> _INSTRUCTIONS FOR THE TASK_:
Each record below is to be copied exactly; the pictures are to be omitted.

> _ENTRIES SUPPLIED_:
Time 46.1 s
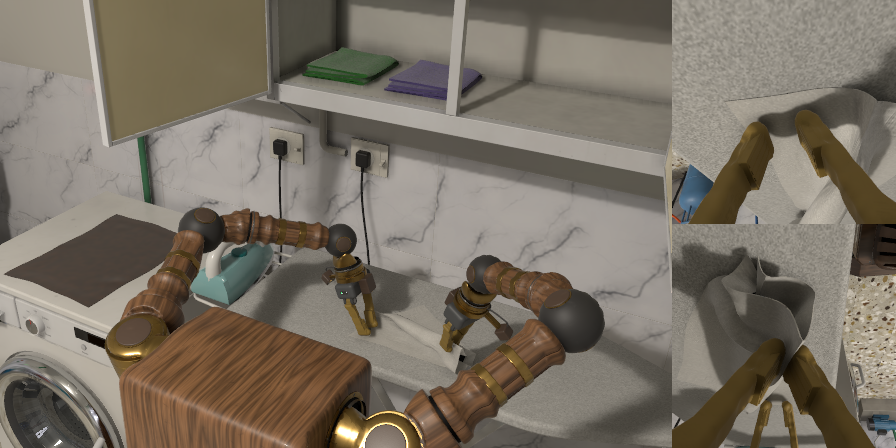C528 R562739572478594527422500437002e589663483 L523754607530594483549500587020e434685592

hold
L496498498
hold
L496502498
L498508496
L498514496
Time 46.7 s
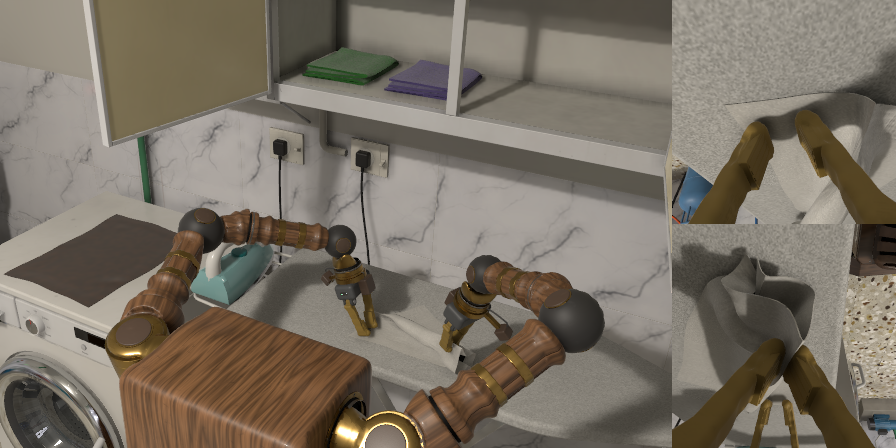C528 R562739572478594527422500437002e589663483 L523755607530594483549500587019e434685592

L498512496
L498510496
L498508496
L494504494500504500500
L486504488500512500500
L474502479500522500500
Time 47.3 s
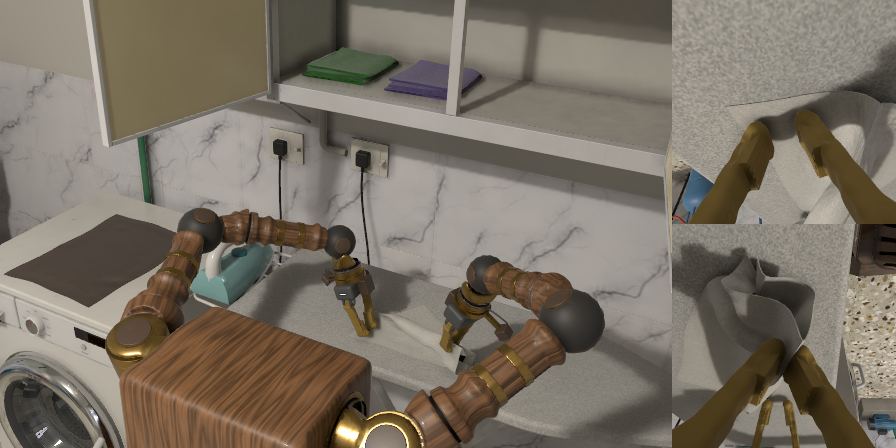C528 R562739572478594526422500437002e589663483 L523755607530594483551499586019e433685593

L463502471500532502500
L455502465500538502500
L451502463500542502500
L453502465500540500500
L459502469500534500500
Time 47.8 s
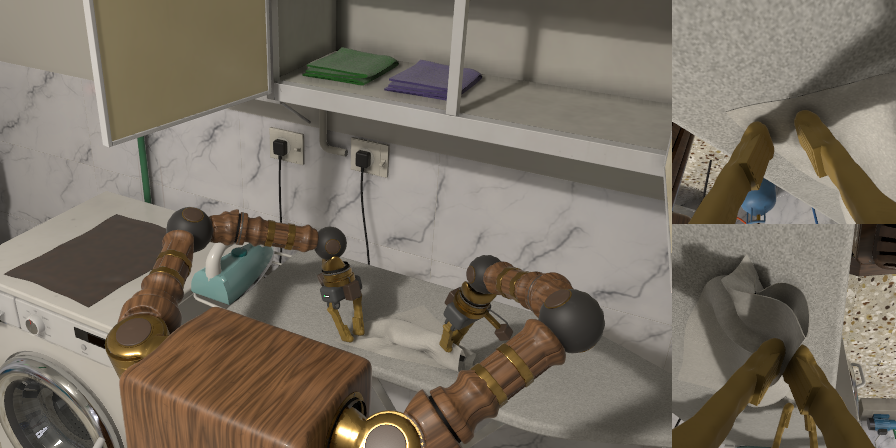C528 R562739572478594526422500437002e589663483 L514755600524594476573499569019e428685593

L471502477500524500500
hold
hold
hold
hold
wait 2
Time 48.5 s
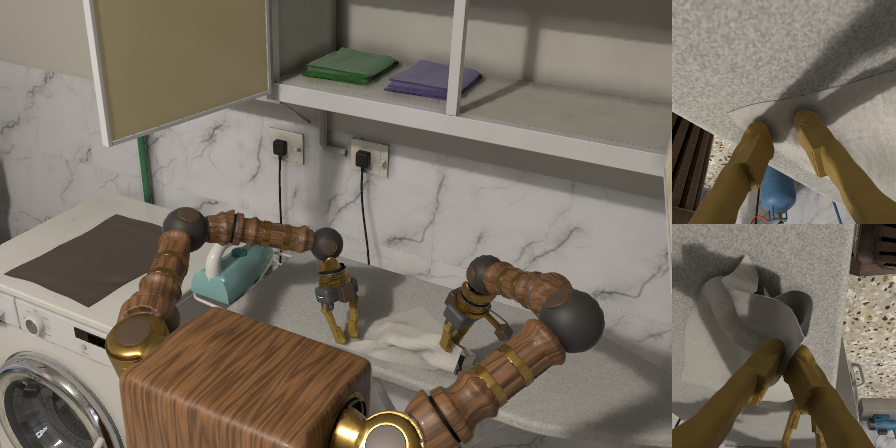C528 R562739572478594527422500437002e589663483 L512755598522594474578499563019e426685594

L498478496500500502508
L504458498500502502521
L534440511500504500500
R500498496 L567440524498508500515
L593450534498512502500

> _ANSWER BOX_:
Time 46.1 s
C528 R562739572478594527422500437002e589663483 L523754607530594483549500587020e434685592

hold
L496498498
hold
L496502498
L498508496
L498514496
Time 46.7 s
C528 R562739572478594527422500437002e589663483 L523755607530594483549500587019e434685592

L498512496
L498510496
L498508496
L494504494500504500500
L486504488500512500500
L474502479500522500500
Time 47.3 s
C528 R562739572478594526422500437002e589663483 L523755607530594483551499586019e433685593

L463502471500532502500
L455502465500538502500
L451502463500542502500
L453502465500540500500
L459502469500534500500
Time 47.8 s
C528 R562739572478594526422500437002e589663483 L514755600524594476573499569019e428685593

L471502477500524500500
hold
hold
hold
hold
wait 2
Time 48.5 s
C528 R562739572478594527422500437002e589663483 L512755598522594474578499563019e426685594

L498478496500500502508
L504458498500502502521
L534440511500504500500
R500498496 L567440524498508500515
L593450534498512502500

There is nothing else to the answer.